Desde antiguo fue denominado al modo judío como “parasceve”, preparación, pero el sentido de hoy es Celebración
de la Pasión del Señor. Inicia como día de ayuno por la desaparición del Esposo (Mt 9,15). Este día conmemora la victoria sobre el pecado y sobre la muerte. Desde el siglo IV ha habido un oficio propio de la Palabra, con la lectura
de la Pasión según san Juan, más tarde en el siglo VII se agrega la adoración de la Santa Cruz y se concluía con una
plegaria u oración Universal, es ya en la Edad Media cuando se introduce la Comunión. Durante este día solo se celebra el sacramento de la Penitencia y de la Unción de los enfermos. La sagrada Comunión se distribuye a los fieles solo dentro de la Solemne Acción litúrgica de la Pasión del Señor, los enfermos que no pueden participar de la celebración se puede llevar la Comunión a cualquier hora del día. El altar está totalmente desnudo, sin cruz, sin candelabros y sin mantel.

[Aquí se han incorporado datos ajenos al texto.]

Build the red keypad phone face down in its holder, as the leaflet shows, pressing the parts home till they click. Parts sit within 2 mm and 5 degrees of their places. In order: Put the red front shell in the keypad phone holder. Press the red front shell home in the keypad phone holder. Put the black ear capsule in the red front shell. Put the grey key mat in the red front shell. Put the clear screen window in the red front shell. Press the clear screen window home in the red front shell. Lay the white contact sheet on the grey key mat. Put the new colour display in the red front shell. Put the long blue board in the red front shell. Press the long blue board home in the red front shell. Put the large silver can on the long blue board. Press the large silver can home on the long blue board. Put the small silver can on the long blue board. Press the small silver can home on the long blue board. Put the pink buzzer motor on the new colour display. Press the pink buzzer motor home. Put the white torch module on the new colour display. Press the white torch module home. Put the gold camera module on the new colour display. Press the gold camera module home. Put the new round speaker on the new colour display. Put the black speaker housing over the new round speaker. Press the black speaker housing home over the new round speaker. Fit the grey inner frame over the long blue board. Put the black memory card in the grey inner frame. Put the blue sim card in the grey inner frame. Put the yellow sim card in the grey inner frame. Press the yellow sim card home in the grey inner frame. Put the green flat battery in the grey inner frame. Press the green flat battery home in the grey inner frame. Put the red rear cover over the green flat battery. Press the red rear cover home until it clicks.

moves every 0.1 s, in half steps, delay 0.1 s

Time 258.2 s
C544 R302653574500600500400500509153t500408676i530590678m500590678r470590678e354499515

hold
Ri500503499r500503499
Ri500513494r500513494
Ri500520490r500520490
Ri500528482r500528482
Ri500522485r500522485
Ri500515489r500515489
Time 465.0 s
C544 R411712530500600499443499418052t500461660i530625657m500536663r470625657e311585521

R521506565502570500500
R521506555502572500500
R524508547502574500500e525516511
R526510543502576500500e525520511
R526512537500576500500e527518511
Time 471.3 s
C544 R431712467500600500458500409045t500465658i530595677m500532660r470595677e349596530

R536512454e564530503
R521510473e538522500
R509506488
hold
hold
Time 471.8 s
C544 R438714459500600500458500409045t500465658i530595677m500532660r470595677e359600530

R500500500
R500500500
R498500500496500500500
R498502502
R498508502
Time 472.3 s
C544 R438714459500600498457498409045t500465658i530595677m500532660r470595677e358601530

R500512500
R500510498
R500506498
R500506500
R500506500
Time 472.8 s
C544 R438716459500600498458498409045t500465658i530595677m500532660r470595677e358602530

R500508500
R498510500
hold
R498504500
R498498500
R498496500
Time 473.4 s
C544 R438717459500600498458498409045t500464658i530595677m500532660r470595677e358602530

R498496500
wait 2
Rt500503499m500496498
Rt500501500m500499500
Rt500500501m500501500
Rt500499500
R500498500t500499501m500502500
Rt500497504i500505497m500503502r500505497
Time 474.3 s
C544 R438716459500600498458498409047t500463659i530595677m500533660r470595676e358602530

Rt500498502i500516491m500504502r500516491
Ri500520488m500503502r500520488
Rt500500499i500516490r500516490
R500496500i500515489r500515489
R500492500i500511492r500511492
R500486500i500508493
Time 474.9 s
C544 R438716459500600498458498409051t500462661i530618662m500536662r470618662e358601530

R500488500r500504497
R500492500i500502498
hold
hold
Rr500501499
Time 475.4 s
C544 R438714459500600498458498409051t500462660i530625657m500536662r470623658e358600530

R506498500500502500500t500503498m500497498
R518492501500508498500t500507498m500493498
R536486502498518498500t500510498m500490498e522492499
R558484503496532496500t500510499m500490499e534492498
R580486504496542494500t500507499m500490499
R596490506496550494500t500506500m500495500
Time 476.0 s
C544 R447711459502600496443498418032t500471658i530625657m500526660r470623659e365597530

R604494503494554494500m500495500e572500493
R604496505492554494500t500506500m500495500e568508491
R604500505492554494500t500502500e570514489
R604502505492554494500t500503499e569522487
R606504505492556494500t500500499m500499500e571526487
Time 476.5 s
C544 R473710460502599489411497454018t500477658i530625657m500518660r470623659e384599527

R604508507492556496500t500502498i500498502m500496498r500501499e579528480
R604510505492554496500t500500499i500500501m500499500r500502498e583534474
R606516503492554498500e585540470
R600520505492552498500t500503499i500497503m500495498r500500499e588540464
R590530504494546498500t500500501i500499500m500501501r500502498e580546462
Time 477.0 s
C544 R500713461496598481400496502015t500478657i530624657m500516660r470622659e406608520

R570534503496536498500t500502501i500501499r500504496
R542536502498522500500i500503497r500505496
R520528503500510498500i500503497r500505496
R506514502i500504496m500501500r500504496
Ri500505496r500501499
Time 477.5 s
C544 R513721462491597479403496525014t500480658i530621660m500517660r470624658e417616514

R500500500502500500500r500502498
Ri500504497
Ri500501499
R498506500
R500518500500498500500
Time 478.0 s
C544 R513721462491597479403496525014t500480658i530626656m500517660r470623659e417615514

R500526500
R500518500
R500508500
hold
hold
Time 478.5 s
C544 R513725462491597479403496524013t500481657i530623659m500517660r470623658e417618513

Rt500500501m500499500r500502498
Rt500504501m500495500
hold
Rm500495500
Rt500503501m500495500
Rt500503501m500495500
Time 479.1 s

Esta celebración se desarrolla luego del medio día y más exactamente a las tres de la tarde, a no ser otra hora por
razones pastorales. Se desarrolla en tres partes. Esta Celebración comienza en silencio, con ornamentos rojos como para la celebración de la santa Misa. El sacerdote se dirige hacia el altar, hecha la debida reverencia, se postra rostro en tierra o permanece de rodillas y se ora en silencio durante algún tiempo, la asamblea se pone de rodillas mientras tanto. El Sacerdote va a la sede, de cara al pueblo y sin hacer ninguna invitación, con las manos juntas hace una de las oraciones que presenta el Misal Romano. La primera parte consta de la Liturgia de la Palabra, tomando al profeta Isaías (52,13-53.12 y su respectivo salmo, luego la lectura tomada de la carta a los Hebreos ( 4,14-16; 5,7-9) y se entona el canto antes del Evangelio. Se lee la pasión de Nuestro Señor según el evangelio de San Juan (18,1 -19,42), el sacerdote hace una breve homilía, teniendo presente que es una impresionante interpretación teológica,
en que la figura de Jesús aparece majestuosa, dueño de sí mismo. San Juan es el único evangelista que tampoco habla del sudor de sangre y la angustia de Getsemaní. Es una pasión triunfal, en que Jesús asume la cumbre de su vida ofreciéndose voluntariamente, hasta la muerte. Es lectura desde la fe. Dentro de esta primera parte está
comprendida la Oración Universal, que esta antecedida por una invitación hecha por un Diácono o un Ministro Laico, según corresponda, y lo hace desde el Ambón, luego de cada invitación se deja un espacio de silencio, el Sacerdote, entre tanto dice la Oración desde la Sede. En este día se ora por: por La Santa Iglesia; por el Papa; Por todos los ministros y por el pueblo de Dios; por los Catecúmenos; por la Unidad de los Cristianos; por los Judíos; por los que no creen en Cristo; por los que no creen en Dios; por los gobernantes de las Naciones; por los
que Sufren.

La segunda parte, inicia con la Adoración de la Santa Cruz. Ésta tiene dos formas para la presentación de la Santa Cruz, la primera dispone que el diacono o algún ministro idóneo, con dos ministros que llevan cirios encendidos,
se dirigen a la sacristía, trayendo procesional mente, por la iglesia hasta el presbiterio la cruz, cubierta con un velo morado. EL Sacerdote recibe la cruz, y de cara al pueblo la va descubriendo, primero la parte superior, mientras tanto va diciendo o cantando este es el árbol de la cruz, donde estuvo clavada la salvación del mundo, a lo cual la asamblea responde diciendo, vamos a adorarlo. Todos se arrodillan durante un breve espacio de tiempo. Luego se
descubre el brazo derecho, haciendo el mismo ritual descrito anteriormente, y por ultimo descubre toda la Cruz, procediendo como se ha hecho en las dos ocasiones anteriores.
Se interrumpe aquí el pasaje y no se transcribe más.